2. Description of the Prior Art
There have long been easels and wall mounted frames adjacent to incandescent light sources receiving power from electric cords plugging into wall sockets, for displaying and illuminating art works. Examples of prior art work lighting products are PICTURE LIGHTS™ and PICTURE-LITE™ of New World Lighting, Inc. A problem with these display means has been that the cords supplying power to the light sources are unsightly and detract from the atmosphere created at an art exhibition. Yet since power is needed to light the art works continuously throughout the day, the use of battery power sources is impractical because they would so frequently require replacing. Another problem is that the continuous illumination, in a sense, causes the art works to become part of the background and draw less notice.
Photographs having artistic content can be difficult to see well if displayed in a conventional frame, and present the same unsightly power cord problems identified above for paintings. By the same token, the subtleties in color and shape of glass sculpture and ornate glass product containers can be lost when they are simply placed on display pedestals, even when light is directed at them.
It is thus an object of the present invention to provide an apparatus for mounting and displaying works of art, including an electric power circuit and light source oriented to cast light onto or through the art work, the light source being fluorescent and of very small diameter to illuminate quickly and converting a larger than average percentage of power supplied to it to light rather than heat, and thus emitting minimal heat while casting very bright light.

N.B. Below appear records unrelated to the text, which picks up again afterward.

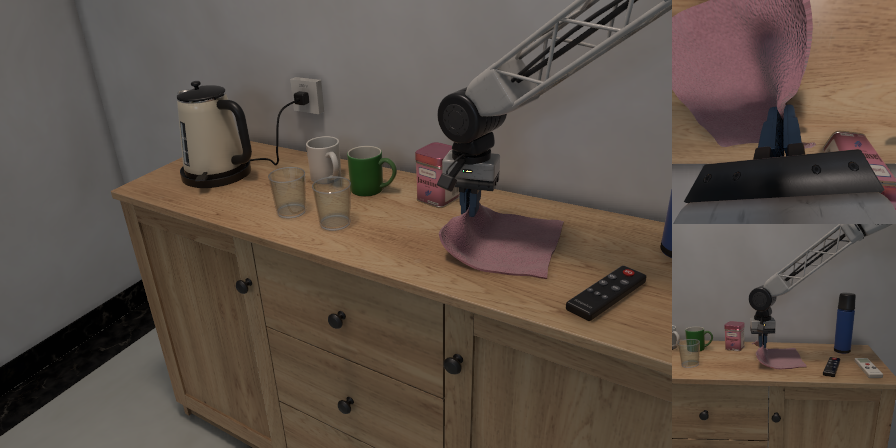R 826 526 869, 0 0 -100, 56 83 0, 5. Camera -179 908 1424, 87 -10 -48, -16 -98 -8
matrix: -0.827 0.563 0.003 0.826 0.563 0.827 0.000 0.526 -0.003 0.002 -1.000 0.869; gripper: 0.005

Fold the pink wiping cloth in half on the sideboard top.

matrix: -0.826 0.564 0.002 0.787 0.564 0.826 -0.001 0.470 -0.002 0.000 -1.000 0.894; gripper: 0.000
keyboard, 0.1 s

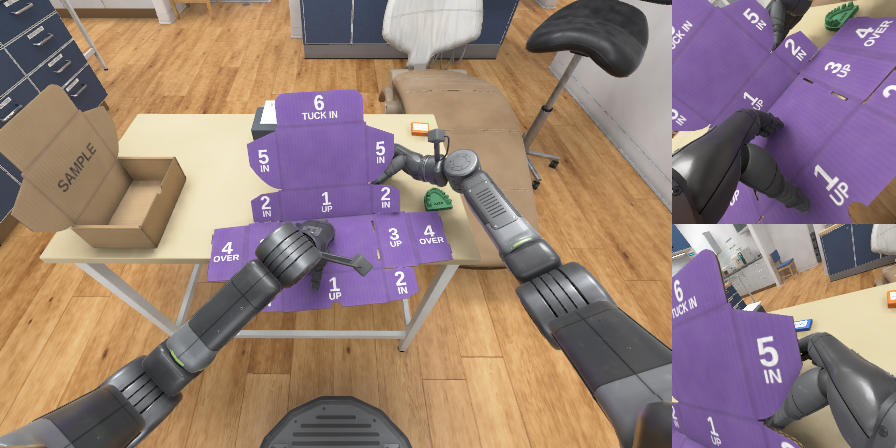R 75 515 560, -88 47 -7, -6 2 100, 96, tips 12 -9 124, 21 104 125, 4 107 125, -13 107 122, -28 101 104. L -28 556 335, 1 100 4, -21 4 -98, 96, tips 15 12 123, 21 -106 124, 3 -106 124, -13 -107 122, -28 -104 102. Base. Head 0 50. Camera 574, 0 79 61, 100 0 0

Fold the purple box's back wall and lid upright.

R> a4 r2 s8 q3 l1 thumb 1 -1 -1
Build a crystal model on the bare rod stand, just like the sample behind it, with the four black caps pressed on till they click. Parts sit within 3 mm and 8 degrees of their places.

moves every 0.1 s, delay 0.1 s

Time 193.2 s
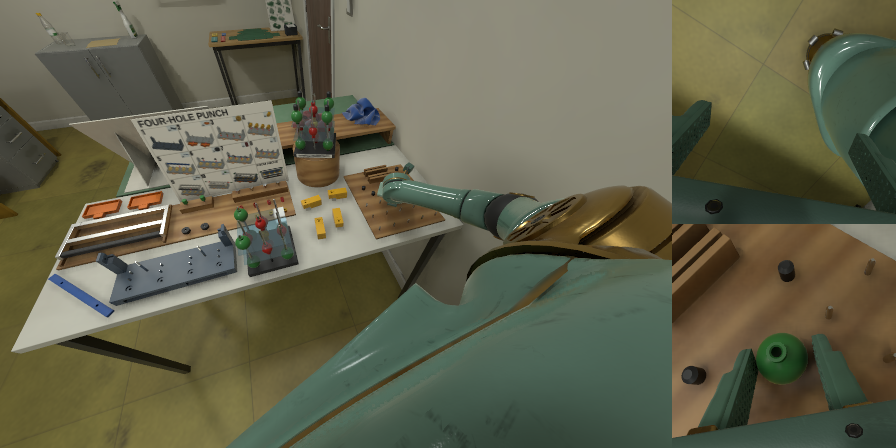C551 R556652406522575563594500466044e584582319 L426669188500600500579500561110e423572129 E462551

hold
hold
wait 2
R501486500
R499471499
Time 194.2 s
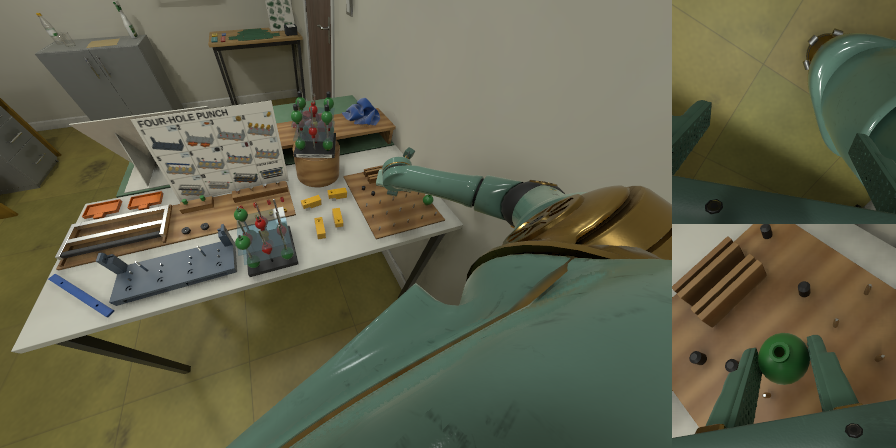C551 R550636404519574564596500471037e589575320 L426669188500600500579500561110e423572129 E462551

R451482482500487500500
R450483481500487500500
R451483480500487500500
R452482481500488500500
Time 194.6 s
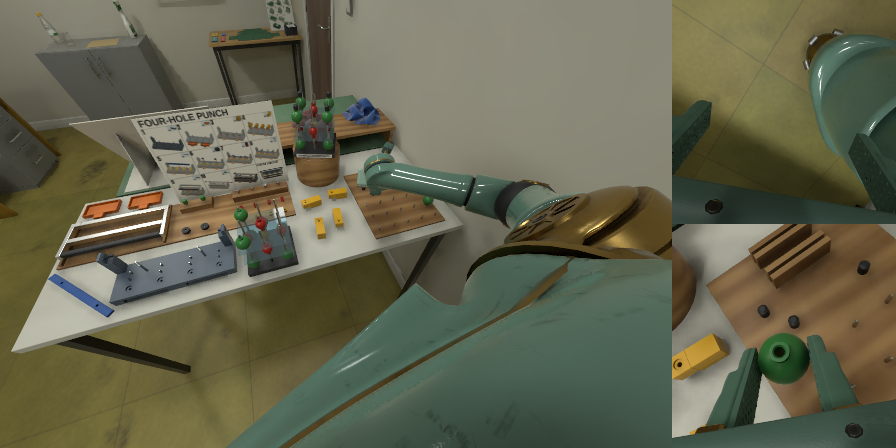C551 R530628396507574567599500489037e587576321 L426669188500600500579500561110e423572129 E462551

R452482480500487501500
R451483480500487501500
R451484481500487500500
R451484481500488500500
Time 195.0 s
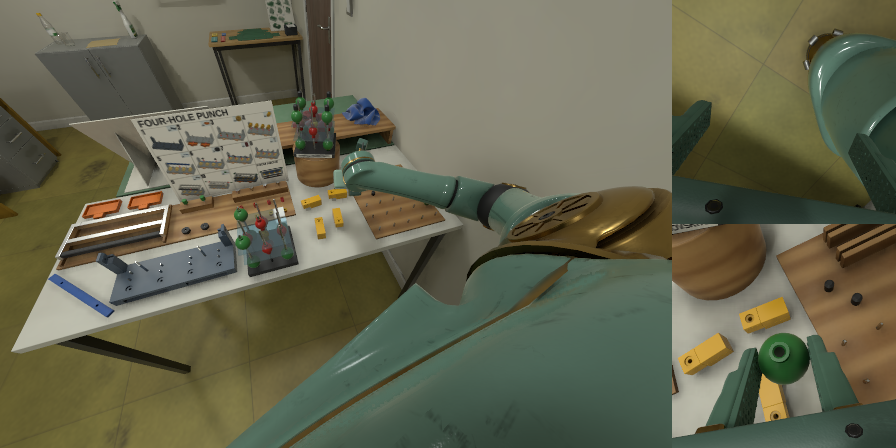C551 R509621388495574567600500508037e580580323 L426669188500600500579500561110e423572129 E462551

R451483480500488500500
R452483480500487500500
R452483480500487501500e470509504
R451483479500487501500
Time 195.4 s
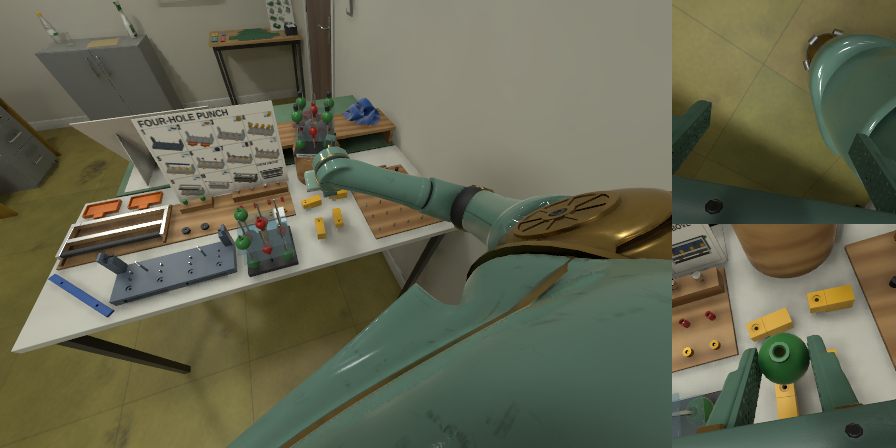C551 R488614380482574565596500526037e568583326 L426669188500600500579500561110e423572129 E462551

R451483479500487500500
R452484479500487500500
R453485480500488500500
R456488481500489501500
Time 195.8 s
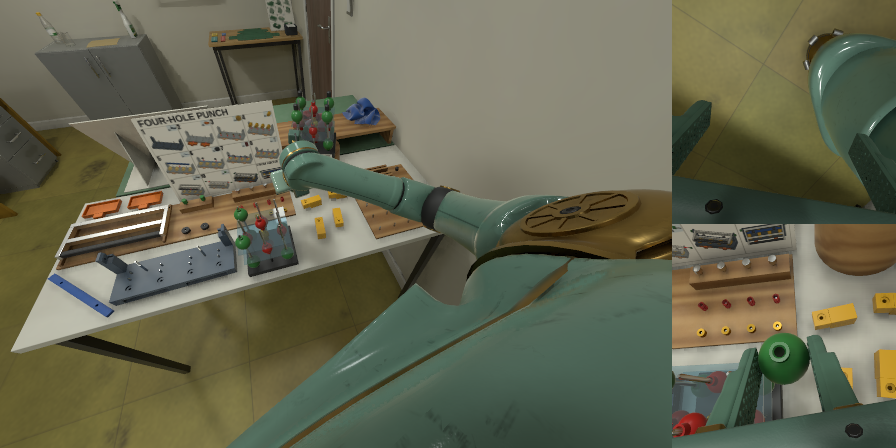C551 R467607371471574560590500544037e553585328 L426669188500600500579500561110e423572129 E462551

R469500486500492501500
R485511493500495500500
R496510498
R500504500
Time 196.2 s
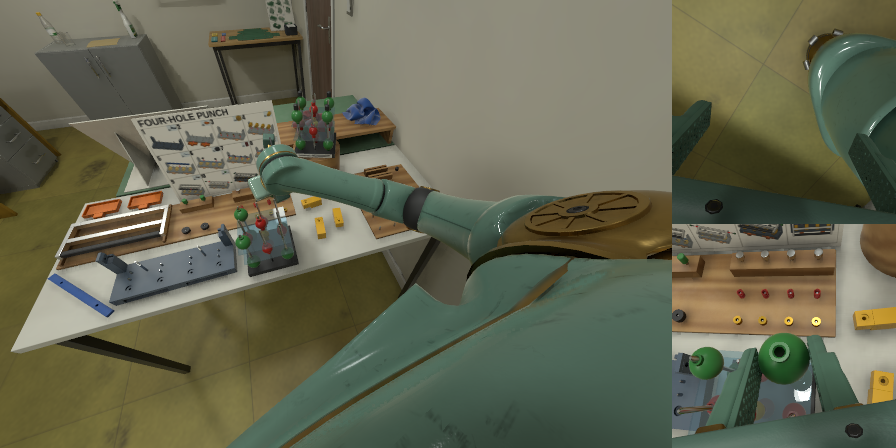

It is another object of the present invention to provide such an apparatus which includes a motion or heat sensor and switch combination in the power circuit to detect the approach of a potential viewer and thereupon close the switch to deliver power to the light source and illuminate the art work as the person approaches.
It is a still further object of the present invention to provide such an apparatus which prevents the typical loss of interest in a glass sculpture occurring when the purchaser takes the work from a shop in which it was well illuminated to his or her home in which there is only minimal illumination.
It is still another object of the present invention to provide such an apparatus which includes a timer within the motion sensor and switch combination to open the switch after a pre-set length of time following the last detected movement, so that electric power is conserved to make batteries a practical power source and so that the attention of a potential viewer is drawn to the art work as he or she approaches the apparatus and work. This object in practical terms requires use of the rapid illumination light source mentioned in one of the previous objects, because a conventionally wide fluorescent bulb might not light at all before the timer duration elapsed and turned off power to the bulb.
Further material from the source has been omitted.